Similar to the CoSen CNN [19], the biggest advantage of the CSDBN-DE is its ability to learn an effective cost matrix throughout training, as this is often a difficult and time-consuming process. Unfortunately, it is not very clear how well the CSDBN-DE handles class imbalanced data, because it is compared to a single baseline built on a completely different architecture. Also, the accuracy performance metric provides no real insight into the network’s true performance when class imbalance is present. The concept of incorporating an evolutionary algorithm to iteratively update a cost matrix shows promise, but more robust experiments are required to validate its ability to classify imbalanced data.

Output thresholding

In addition to the data sampling methods discussed in the "ROS, RUS, and two-phase learning" section, Buda et al. [23] experimented with adjusting CNN output thresholds to improve overall performance.
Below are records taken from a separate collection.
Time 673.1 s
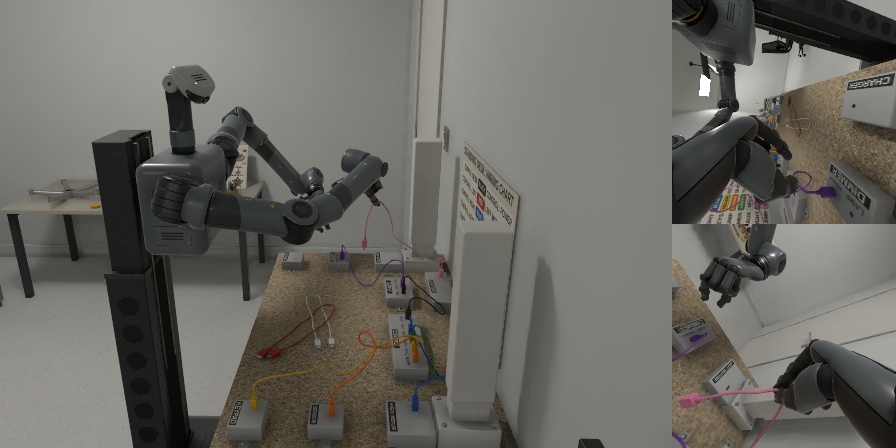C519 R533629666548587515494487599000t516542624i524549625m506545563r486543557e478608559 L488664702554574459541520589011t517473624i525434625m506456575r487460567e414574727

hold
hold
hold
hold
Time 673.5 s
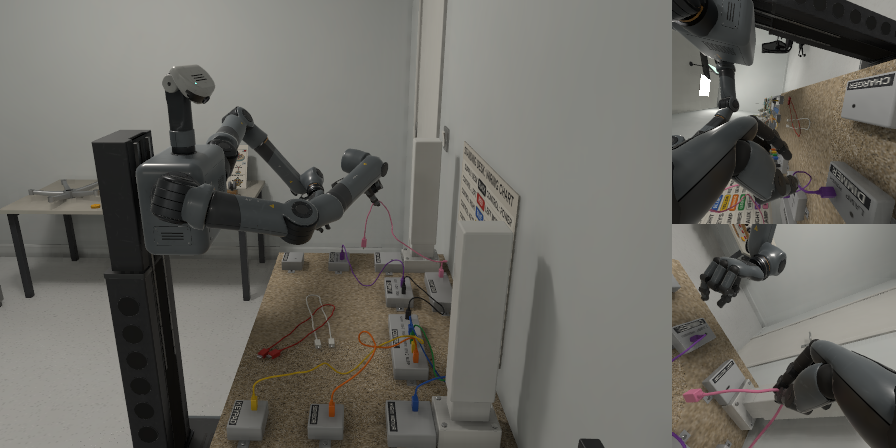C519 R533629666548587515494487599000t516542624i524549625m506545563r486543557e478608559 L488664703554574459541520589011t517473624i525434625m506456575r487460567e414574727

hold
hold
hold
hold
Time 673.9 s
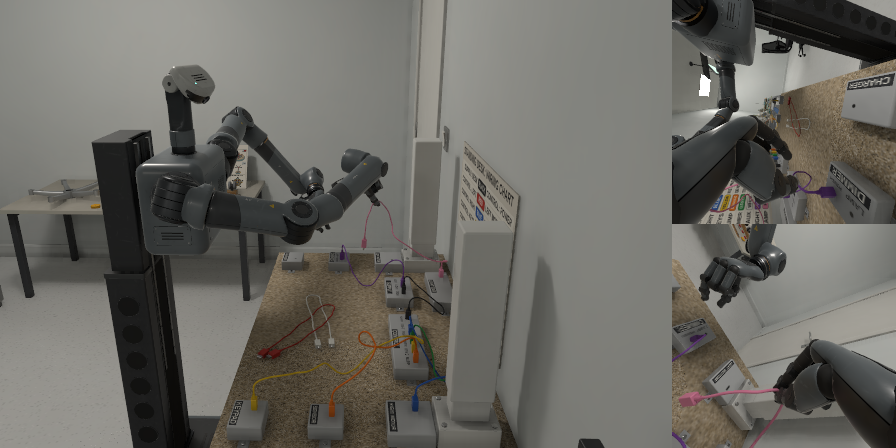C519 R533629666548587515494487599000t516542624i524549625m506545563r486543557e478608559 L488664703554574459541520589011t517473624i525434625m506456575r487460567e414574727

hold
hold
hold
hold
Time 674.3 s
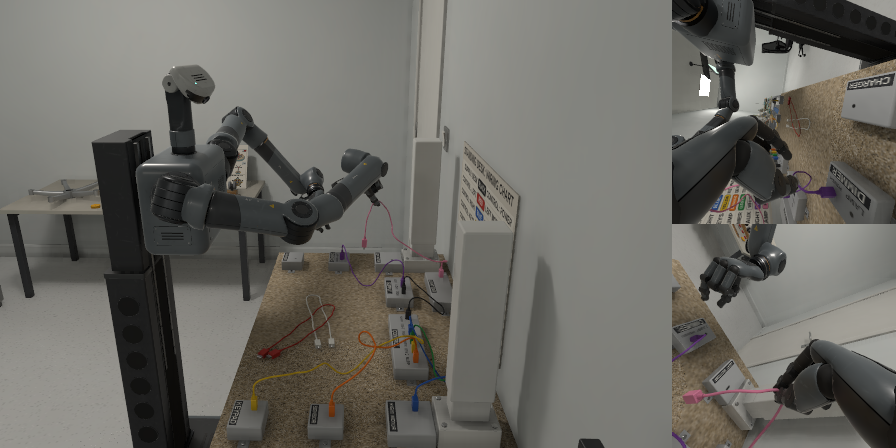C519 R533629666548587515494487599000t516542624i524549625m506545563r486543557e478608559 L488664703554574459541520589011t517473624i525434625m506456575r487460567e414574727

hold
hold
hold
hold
They used the MNIST and CIFAR-10 data sets with varying levels of class imbalance ratios in the range of $\rho \in [1, 5000]$ and $\rho \in [1, 50]$, respectively. Accuracy scores were used to compare thresholding with the baseline CNN, ROS, and RUS methods as they were described in the "ROS, RUS, and two-phase learning" section.
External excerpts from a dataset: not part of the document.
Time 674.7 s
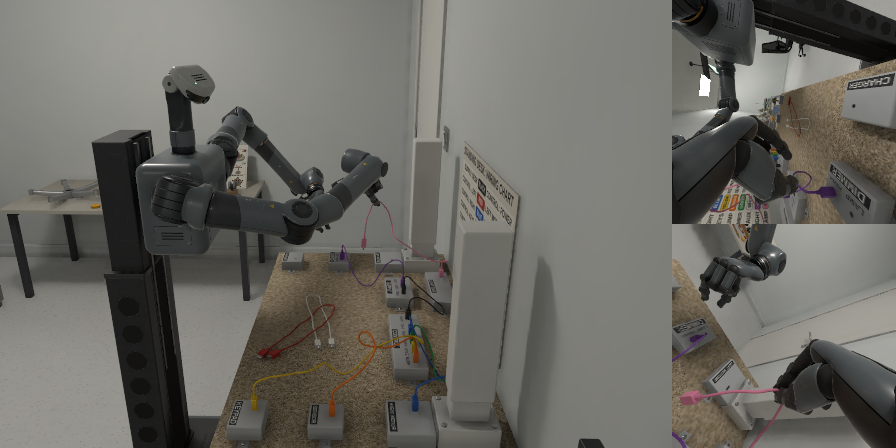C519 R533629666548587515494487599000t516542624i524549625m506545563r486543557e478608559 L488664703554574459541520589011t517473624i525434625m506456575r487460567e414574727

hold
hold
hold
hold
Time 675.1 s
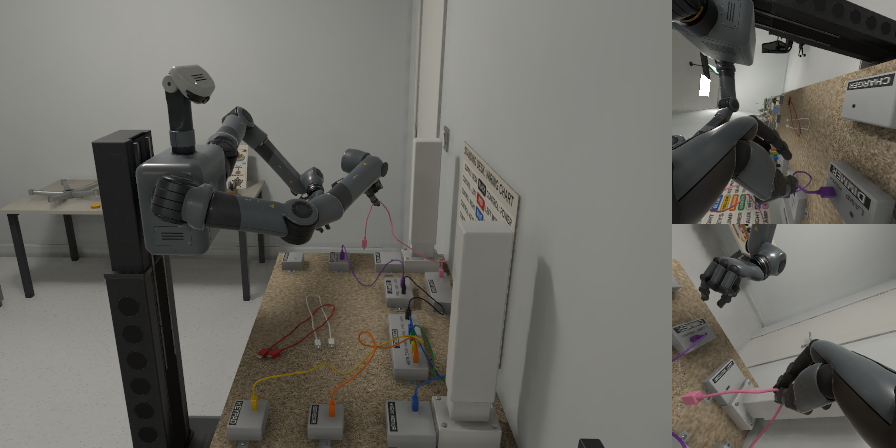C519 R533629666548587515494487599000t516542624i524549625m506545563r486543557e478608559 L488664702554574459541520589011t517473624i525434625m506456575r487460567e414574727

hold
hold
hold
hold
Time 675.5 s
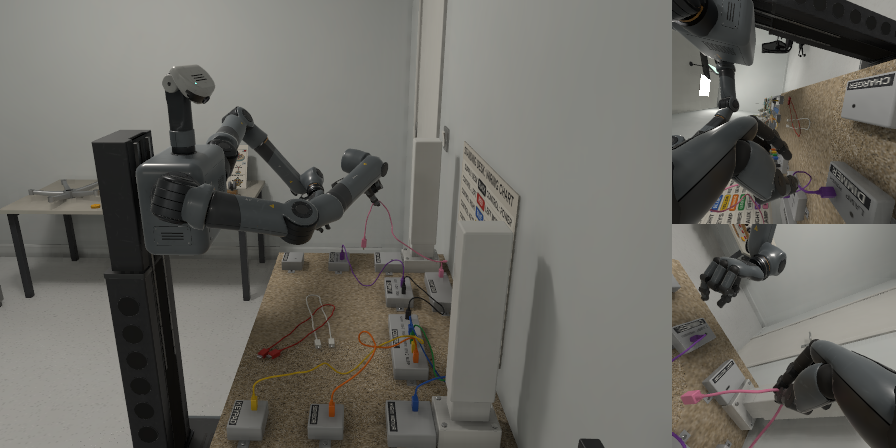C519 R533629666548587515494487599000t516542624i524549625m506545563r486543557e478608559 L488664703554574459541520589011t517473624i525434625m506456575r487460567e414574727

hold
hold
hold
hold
The authors applied thresholding by dividing the network outputs for each class by its estimated prior probability, effectively reducing the likelihood of misclassifying examples from the minority group. They also considered hybrid methods by combining threshold moving with RUS and ROS. The thresholding method outperformed the baseline CNN for all levels of class imbalance on the MNIST and CIFAR-10 data sets. Thresholding outperformed ROS and RUS for all levels of imbalance on the MNIST data, but on the CIFAR-10 data there were several instances were ROS outperformed thresholding. Thresholding combined with ROS performed especially well, outperforming all other methods in nearly all cases.
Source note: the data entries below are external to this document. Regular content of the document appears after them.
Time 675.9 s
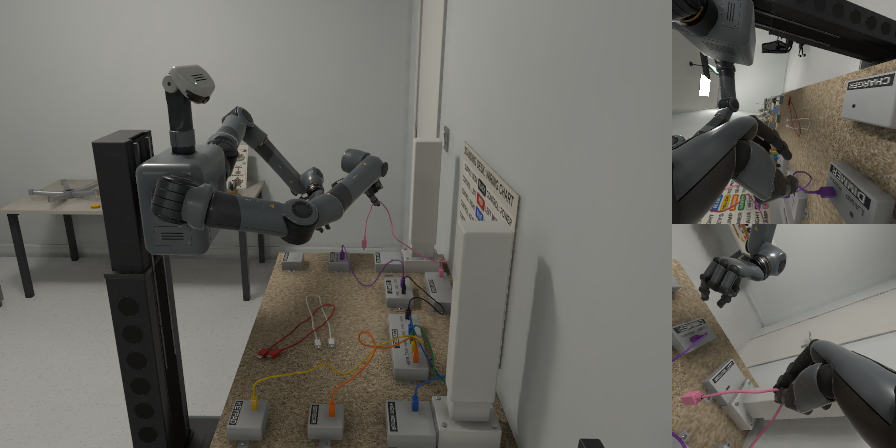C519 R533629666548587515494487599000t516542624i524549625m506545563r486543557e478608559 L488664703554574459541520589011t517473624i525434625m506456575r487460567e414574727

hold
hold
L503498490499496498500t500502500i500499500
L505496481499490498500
As discussed in the "ROS, RUS, and two-phase learning" section, Buda et al. explored a variety of deep learning methods for addressing a wide range of class imbalance levels. They have shown that overall accuracy can be improved with threshold moving, and that it can be implemented relatively easily with prior class probabilities. Unfortunately, the accuracy score does not explain individual class-wise performances and trade-offs. Since thresholding is only applied during inference, it does not affect training times. This also means that thresholding does not impact weight tuning and therefore does not improve a model’s ability to discriminate between classes. Regardless, it is still an appropriate method for reducing majority class bias that can be quickly implemented on top of an already trained network to improve classification results.

Category centers

Zhang et al. [91] experimented with deep representation learning of class imbalanced image data from the CIFAR-10 and CIFAR-100 data sets. They present a method for addressing class imbalance, category centers (CC), that combines transfer learning, deep CNN feature extraction, and a nearest neighbor discriminator. Three class imbalanced distributions are created from each original data set through random under-sampling, i.e. Dist. A, Dist. B, and Dist. C. In Dist. A and Dist. B, half of the classes are reduced in size, creating imbalance levels of $\rho = 10$ and $\rho = 20$, respectively. In Dist. C, class reduction levels increase linearly across all classes with a max imbalance of $\rho = 20$. For example, Dist. C for the CIFAR-100 data set contains 25 images in each of the first 10 classes, 75 images in each of the next 10 classes, then 125 images in each of the next 10 classes, etc. The proposed model is compared to both a baseline CNN and an over-sampling method. The mean precision performance metric is used to compare results.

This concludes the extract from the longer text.